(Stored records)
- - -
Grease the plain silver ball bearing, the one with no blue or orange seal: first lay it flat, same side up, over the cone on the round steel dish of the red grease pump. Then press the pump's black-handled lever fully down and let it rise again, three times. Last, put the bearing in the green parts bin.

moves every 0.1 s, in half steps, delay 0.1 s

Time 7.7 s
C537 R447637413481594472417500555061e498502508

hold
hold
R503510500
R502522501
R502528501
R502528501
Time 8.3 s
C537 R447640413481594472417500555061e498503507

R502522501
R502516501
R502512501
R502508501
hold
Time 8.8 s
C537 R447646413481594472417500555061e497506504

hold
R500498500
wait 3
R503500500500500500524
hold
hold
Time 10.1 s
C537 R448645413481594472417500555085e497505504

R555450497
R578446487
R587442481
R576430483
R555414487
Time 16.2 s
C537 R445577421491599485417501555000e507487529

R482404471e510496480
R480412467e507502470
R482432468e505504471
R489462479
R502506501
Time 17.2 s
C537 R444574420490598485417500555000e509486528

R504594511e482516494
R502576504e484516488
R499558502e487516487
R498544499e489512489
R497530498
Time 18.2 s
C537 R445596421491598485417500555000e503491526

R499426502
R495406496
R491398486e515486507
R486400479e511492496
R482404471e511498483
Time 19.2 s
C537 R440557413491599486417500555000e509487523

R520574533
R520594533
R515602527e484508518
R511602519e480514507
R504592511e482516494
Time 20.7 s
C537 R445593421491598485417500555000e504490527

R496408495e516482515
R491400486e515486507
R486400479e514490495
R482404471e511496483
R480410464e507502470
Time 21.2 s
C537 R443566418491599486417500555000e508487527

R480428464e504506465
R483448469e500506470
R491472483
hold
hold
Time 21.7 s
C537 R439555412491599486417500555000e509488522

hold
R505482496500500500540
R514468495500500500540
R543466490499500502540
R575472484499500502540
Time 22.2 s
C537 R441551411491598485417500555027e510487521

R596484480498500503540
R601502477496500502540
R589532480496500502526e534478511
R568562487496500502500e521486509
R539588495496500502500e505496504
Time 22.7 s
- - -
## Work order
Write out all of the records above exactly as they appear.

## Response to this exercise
Grease the plain silver ball bearing, the one with no blue or orange seal: first lay it flat, same side up, over the cone on the round steel dish of the red grease pump. Then press the pump's black-handled lever fully down and let it rise again, three times. Last, put the bearing in the green parts bin.

moves every 0.1 s, in half steps, delay 0.1 s

Time 7.7 s
C537 R447637413481594472417500555061e498502508

hold
hold
R503510500
R502522501
R502528501
R502528501
Time 8.3 s
C537 R447640413481594472417500555061e498503507

R502522501
R502516501
R502512501
R502508501
hold
Time 8.8 s
C537 R447646413481594472417500555061e497506504

hold
R500498500
wait 3
R503500500500500500524
hold
hold
Time 10.1 s
C537 R448645413481594472417500555085e497505504

R555450497
R578446487
R587442481
R576430483
R555414487
Time 16.2 s
C537 R445577421491599485417501555000e507487529

R482404471e510496480
R480412467e507502470
R482432468e505504471
R489462479
R502506501
Time 17.2 s
C537 R444574420490598485417500555000e509486528

R504594511e482516494
R502576504e484516488
R499558502e487516487
R498544499e489512489
R497530498
Time 18.2 s
C537 R445596421491598485417500555000e503491526

R499426502
R495406496
R491398486e515486507
R486400479e511492496
R482404471e511498483
Time 19.2 s
C537 R440557413491599486417500555000e509487523

R520574533
R520594533
R515602527e484508518
R511602519e480514507
R504592511e482516494
Time 20.7 s
C537 R445593421491598485417500555000e504490527

R496408495e516482515
R491400486e515486507
R486400479e514490495
R482404471e511496483
R480410464e507502470
Time 21.2 s
C537 R443566418491599486417500555000e508487527

R480428464e504506465
R483448469e500506470
R491472483
hold
hold
Time 21.7 s
C537 R439555412491599486417500555000e509488522

hold
R505482496500500500540
R514468495500500500540
R543466490499500502540
R575472484499500502540
Time 22.2 s
C537 R441551411491598485417500555027e510487521

R596484480498500503540
R601502477496500502540
R589532480496500502526e534478511
R568562487496500502500e521486509
R539588495496500502500e505496504
Time 22.7 s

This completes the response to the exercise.